Auf Basis von echten Verhörprotokollen

Von diesem Punkt an bleibt die Kamera bei Sophie. Das macht den Unterschied zu "Die Weiße Rose" aus. Wie es den anderen Mitgliedern der Widerstandsgruppe ergeht, erfährt man nur aus kurzen Bemerkungen der Geheimpolizisten. Sophie wird von dem Verhörspezialisten Robert Mohr (Alexander Held) befragt. Rothemund und Drehbuchautor Fred Breinersdorfer nutzten die echten Verhörprotokolle, die bis zum Mauerfall in der DDR lagerten und die bislang für keinen Film verwendet wurden. Mit dem Verhör, zweifellos der Höhepunkt von "Sophie Scholl - Die letzten Tage", schlägt die Stunde von Julia Jentsch. Die 26-Jährige, Ensemblemitglied der Münchner Kammerspiele, zeigt hier ihr ganzes Können.
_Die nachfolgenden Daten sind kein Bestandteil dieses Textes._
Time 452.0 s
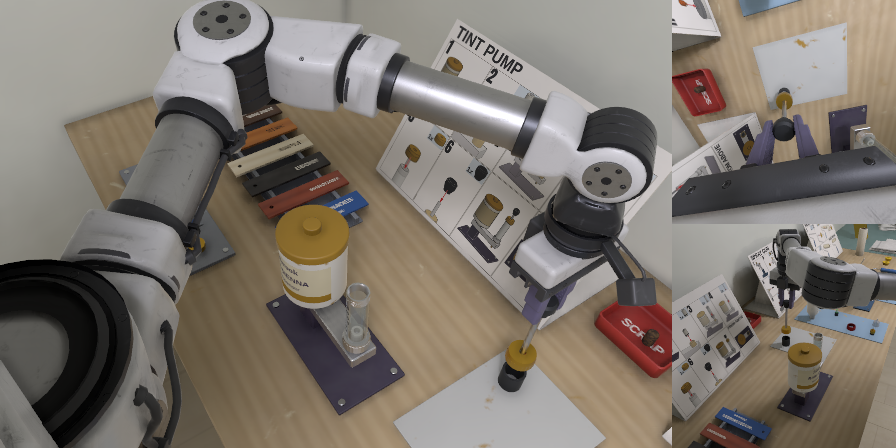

Zunächst leugnet Sophie alle Vorwürfe. Sie habe aus jugendlichem Übermut die Flugblätter von der Empore geworfen ohne zu wissen, was deren Inhalt sei. Mit einer Mischung aus jugendlichem Charme und gespielter Ahnungslosigkeit wickelt sie den Gestapo-Mann Mohr um den Finger. Mohr glaubt ihr, doch dann taucht belastendes Beweismaterial auf. Sophie nimmt nun alle Schuld auf sich. Drei Tage lang wird die Studentin immer wieder verhört, und das verbale Duell gewinnt mehr und mehr an Dramatik und Spannung.

Moral versus Propaganda

Es kommt zu einem Rollentausch: Scholl klagt den Verhörspezialisten an. Die Humanistin fordert Menschlichkeit und Moral. Mohr versteckt sich hinter nationalsozialistischer Propaganda, weicht ihr aus. Dennoch versucht er seine Gefangene vor dem bitteren Ende zu retten. Er fordert Sophie auf, ihre Tat zu bereuen und die Verantwortung auf Hans abzuwälzen - vergeblich.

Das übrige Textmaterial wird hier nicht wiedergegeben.